Realtors worry about fallout from mortgage change

- By Garry Marr Financial Post gmarr@ nationalpo­st. com Twitter. com/dustywalle­t

• The Canadian Real Estate Associatio­n is raising concerns that new mortgage rules announced by Ottawa last week could dampen housing sales next year.

CREA voiced the worries as it released a forecast Tuesday that existing home sales in Canada are set to reach 504,000 in 2015, an eight-year high.

Gregory Klump, CREA’s chief economist, said the changes to the mortgage rules — an increase in the minimum down payment from five per cent to 10 per cent for the portion of a home purchase above $500,000 — “certainly plays into the collateral damage story in Alberta.” He was referring to reports that as much as 10 per cent of sales could be impacted in Calgary alone by the rule change, which takes effect Feb. 15.

Ottawa is trying to slow down more active markets in Toronto and Vancouver. The $ 500,000 threshold is seen as especially targeting those markets where average prices surpass that level. At the same time, Calgary, where a significan­t percentage of homes trade in the $ 500,000 to $ 1 million range, could also be heavily impacted.

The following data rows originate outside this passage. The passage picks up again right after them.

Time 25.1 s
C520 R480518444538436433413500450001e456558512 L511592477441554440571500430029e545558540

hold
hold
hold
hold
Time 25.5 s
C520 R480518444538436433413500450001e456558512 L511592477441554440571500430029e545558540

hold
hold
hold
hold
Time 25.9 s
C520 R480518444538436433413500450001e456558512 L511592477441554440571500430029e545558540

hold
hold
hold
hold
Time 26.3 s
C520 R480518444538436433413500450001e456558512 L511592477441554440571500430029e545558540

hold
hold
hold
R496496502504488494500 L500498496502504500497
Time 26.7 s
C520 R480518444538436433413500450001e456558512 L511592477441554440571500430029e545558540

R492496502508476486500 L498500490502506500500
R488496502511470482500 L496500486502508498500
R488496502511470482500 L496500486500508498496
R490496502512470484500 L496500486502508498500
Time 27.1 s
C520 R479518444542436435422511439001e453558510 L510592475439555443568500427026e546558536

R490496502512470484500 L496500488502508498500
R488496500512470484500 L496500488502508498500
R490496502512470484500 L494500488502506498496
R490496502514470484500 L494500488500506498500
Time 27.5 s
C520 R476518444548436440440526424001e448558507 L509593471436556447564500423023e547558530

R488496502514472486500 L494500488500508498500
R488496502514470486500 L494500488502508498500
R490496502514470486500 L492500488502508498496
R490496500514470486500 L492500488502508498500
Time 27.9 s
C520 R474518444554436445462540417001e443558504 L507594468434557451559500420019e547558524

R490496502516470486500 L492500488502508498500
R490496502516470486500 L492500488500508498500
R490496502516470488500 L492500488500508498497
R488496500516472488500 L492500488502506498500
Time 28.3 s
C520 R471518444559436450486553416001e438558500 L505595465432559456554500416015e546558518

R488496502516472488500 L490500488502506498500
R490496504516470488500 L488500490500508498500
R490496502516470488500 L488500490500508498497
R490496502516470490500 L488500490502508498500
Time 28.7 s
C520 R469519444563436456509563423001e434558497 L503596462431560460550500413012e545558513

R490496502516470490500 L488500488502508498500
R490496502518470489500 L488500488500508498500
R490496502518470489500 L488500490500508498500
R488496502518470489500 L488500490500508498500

CREA said unforeseen strength in housing markets in B.C. and Ontario forced it to up its forecast for both sales and prices. The numbers might have been even stronger, if not for the rule changes, said Klump.

CREA now expects the average sale price across the country for a home in 2015 to be $442,600, an 8.4-per-cent increase from a year earlier — the upward revision driven by average price gains in British Columbia and Ontario as well increases in their proportion of national sales.

While sales will be up five per cent this year over 2014, they are expected to slide by 1.1 per cent in 2016.

Next year the average Canadian sale price is expected to record a more modest 1.4-per-cent increase to $448,700.

“Interest rates are now expected to begin rising later than previously expected. Now expected to remain on hold until late next year, low interest rates will continue to support sales and prices next year,” CREA said.

CREA said Tuesday November national home sales rose 1.8 per cent from October on a seasonally adjusted basis. On a non-adjusted basis, November sales were up 10.9 per cent from a year ago.

“Recently announced changes to mortgage regulation­s will likely boost sales activity in the short term, as buyers jump off the fence to beat the changes before they take effect next year,” said Pauline Aunger, president of CREA.

Phil Soper, the chief executive of Royal LePage Real Estate, said he thinks the new rules will impact homeowners, but believes the federal government acted prudently.

“The problem with the previous regulatory changes is they treated all regions of the country equally,” said Soper. “At the current time we have two overheated markets and many, many balanced markets. This new approach is a rational way to address that.”

“At the margin, the rules dim the outlook for 2016,” said Doug Porter, chief economist with Bank of Montreal who noted the changes come as the Bank of Canada considers a negative interest rate. “If rates get cut again, they’ll roughly offset the latest moves out of Ottawa.”